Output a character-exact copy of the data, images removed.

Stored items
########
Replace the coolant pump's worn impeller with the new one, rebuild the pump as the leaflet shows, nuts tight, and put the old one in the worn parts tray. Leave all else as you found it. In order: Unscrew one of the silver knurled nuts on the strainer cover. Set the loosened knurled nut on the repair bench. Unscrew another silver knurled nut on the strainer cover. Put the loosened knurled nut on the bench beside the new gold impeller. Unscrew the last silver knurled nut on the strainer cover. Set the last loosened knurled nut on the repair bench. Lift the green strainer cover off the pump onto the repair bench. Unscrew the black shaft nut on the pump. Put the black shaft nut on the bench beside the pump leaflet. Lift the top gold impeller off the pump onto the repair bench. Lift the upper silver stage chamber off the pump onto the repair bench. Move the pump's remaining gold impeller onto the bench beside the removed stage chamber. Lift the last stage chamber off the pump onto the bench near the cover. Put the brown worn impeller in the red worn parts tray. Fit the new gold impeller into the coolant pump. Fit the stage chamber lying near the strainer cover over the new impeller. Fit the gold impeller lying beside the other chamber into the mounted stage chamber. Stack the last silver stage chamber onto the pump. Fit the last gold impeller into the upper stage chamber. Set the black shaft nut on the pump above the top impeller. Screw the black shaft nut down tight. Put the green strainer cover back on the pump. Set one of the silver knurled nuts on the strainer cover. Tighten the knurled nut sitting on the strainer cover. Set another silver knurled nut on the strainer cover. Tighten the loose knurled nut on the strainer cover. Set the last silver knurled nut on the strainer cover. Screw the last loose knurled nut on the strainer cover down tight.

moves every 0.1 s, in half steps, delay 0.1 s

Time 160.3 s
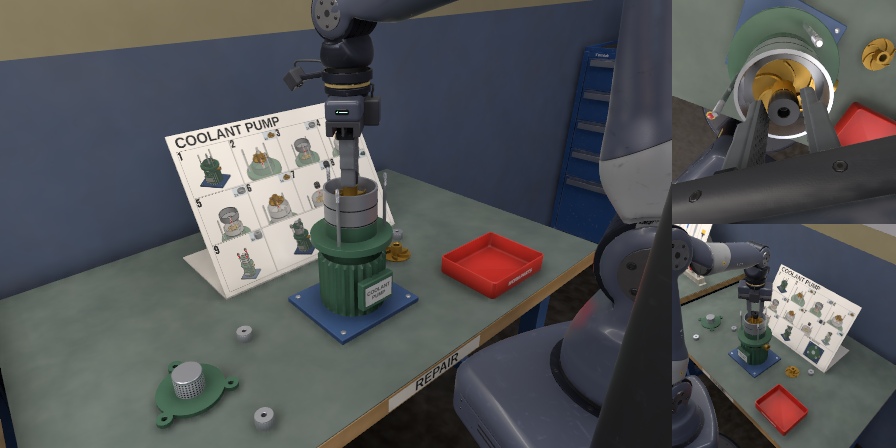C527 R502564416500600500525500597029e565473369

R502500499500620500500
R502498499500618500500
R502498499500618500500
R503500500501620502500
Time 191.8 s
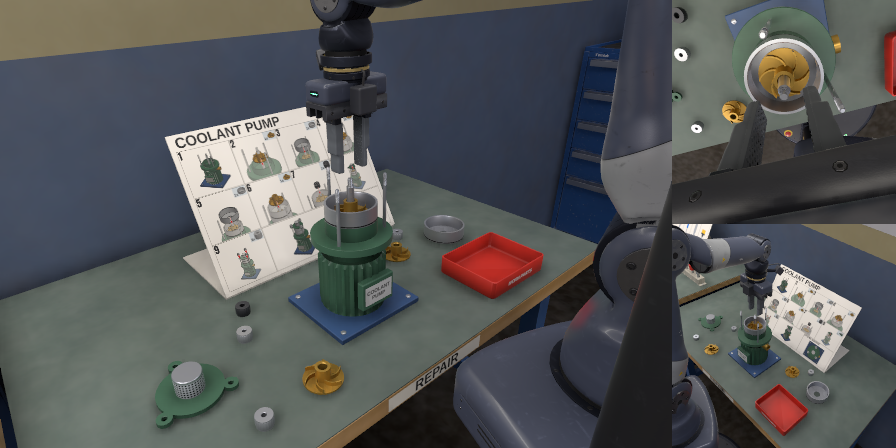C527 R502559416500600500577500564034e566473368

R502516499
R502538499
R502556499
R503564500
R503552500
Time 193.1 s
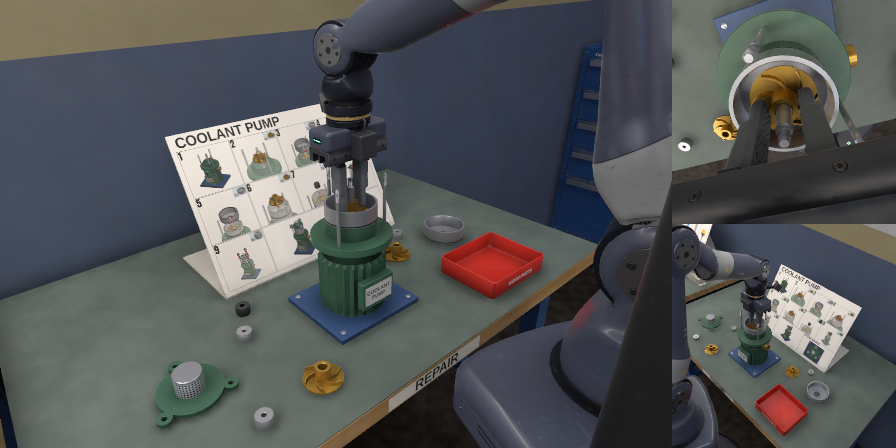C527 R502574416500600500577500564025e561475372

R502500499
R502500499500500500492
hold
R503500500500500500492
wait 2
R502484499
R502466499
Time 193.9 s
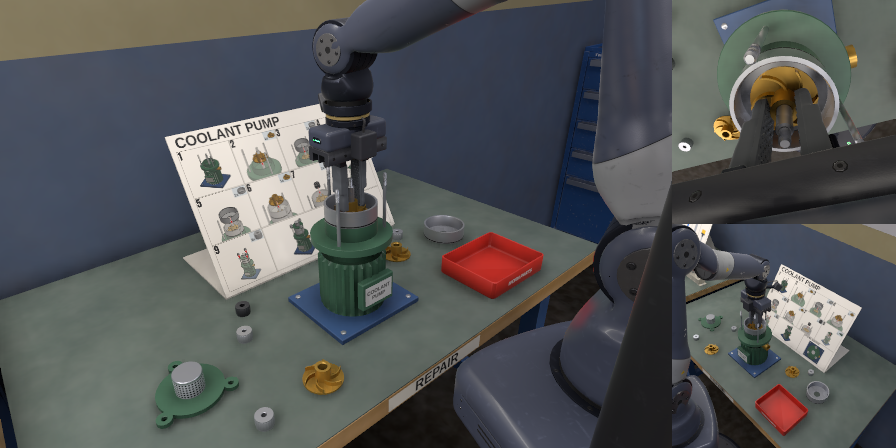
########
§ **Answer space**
Replace the coolant pump's worn impeller with the new one, rebuild the pump as the leaflet shows, nuts tight, and put the old one in the worn parts tray. Leave all else as you found it. In order: Unscrew one of the silver knurled nuts on the strainer cover. Set the loosened knurled nut on the repair bench. Unscrew another silver knurled nut on the strainer cover. Put the loosened knurled nut on the bench beside the new gold impeller. Unscrew the last silver knurled nut on the strainer cover. Set the last loosened knurled nut on the repair bench. Lift the green strainer cover off the pump onto the repair bench. Unscrew the black shaft nut on the pump. Put the black shaft nut on the bench beside the pump leaflet. Lift the top gold impeller off the pump onto the repair bench. Lift the upper silver stage chamber off the pump onto the repair bench. Move the pump's remaining gold impeller onto the bench beside the removed stage chamber. Lift the last stage chamber off the pump onto the bench near the cover. Put the brown worn impeller in the red worn parts tray. Fit the new gold impeller into the coolant pump. Fit the stage chamber lying near the strainer cover over the new impeller. Fit the gold impeller lying beside the other chamber into the mounted stage chamber. Stack the last silver stage chamber onto the pump. Fit the last gold impeller into the upper stage chamber. Set the black shaft nut on the pump above the top impeller. Screw the black shaft nut down tight. Put the green strainer cover back on the pump. Set one of the silver knurled nuts on the strainer cover. Tighten the knurled nut sitting on the strainer cover. Set another silver knurled nut on the strainer cover. Tighten the loose knurled nut on the strainer cover. Set the last silver knurled nut on the strainer cover. Screw the last loose knurled nut on the strainer cover down tight.

moves every 0.1 s, in half steps, delay 0.1 s

Time 160.3 s
C527 R502564416500600500525500597029e565473369

R502500499500620500500
R502498499500618500500
R502498499500618500500
R503500500501620502500
Time 191.8 s
C527 R502559416500600500577500564034e566473368

R502516499
R502538499
R502556499
R503564500
R503552500
Time 193.1 s
C527 R502574416500600500577500564025e561475372

R502500499
R502500499500500500492
hold
R503500500500500500492
wait 2
R502484499
R502466499
Time 193.9 s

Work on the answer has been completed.